What was supposed to be a lightning attack on Kinshasa by the Rwandan-backed rebels failed some 20 miles from its objective after Zimbabwean troops sealed off the capital and Angolan artillery sent the rebels fleeing. Now pro-Kabila forces control western Congo, while the rebels - ethnic Tutsis backed by both Rwanda and Uganda - control the east.
Safe passage for rebels?
Analysts predict that the safe passage of rebel troops from west to east will top the agenda in the talks at Victoria Falls, Zimbabwe - and may emerge as a precondition to further negotiations.
"Rwanda is determined to prevent the slaughter of some of its most seasoned and well-trained forces in the west," says a longtime observer of the region. "These are many of the same men who have had victory after victory in East Africa, [backing leaders] from [Yoweri] Museveni in Kampala, to Kagame in Kigali, to Kabila in Kinshasa.
"Failing to take the capital [Kinshasa] with a massive airlift is bad enough.

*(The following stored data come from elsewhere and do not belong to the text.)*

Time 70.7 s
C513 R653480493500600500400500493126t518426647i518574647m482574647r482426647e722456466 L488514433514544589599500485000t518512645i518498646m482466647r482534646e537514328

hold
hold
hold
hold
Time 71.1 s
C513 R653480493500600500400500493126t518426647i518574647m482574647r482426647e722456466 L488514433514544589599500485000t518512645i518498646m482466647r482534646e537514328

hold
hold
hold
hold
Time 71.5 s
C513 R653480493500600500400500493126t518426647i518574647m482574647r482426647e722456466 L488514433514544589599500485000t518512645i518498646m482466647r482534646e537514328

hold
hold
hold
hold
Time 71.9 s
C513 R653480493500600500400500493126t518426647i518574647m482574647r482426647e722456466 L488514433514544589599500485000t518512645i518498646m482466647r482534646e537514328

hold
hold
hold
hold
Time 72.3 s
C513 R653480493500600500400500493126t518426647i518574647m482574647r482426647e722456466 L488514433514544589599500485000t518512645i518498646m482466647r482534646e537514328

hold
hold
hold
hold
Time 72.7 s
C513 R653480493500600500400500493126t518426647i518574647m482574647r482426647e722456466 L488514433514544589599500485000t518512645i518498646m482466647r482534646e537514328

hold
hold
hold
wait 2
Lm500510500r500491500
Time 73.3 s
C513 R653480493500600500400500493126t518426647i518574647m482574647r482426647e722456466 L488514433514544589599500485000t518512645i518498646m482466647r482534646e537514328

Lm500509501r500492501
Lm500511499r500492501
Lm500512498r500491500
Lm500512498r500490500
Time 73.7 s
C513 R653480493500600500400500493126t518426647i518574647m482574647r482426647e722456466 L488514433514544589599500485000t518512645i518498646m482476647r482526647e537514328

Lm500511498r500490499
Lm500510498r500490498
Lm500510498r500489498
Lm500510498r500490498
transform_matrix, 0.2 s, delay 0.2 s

But the suggestion that the core of that front-line force is going to be snuffed out, smashed between the Zimbabweans and Angolans - that's unacceptable."
Origin of conflict
The current cycle of events in eastern and central Africa is often traced back to the rise of President Museveni in Uganda 12 years ago. Fighting in the bush alongside Mr. Museveni were many exiled Rwandan Tutsis, who in 1990 launched an invasion of Hutu-controlled Rwanda out of bases in Uganda.
Their victory in mid-1994 stopped the genocide of more than 500,000 Tutsis and politically moderate Hutus. Three years later Rwanda and Uganda spearheaded a military campaign against the late dictator Mobutu in what was then called Zaire and delivered Kabila to power in the renamed Congo.
Now, saved by the intervention of Angola and Zimbabwe, Kabila faces his onetime allies in negotiations that will determine the future of this region for some time to come.
President Pasteur Bizimungu of Rwanda is among the participants. So is Kabila's present supporter, President Robert Mugabe of Zimbabwe.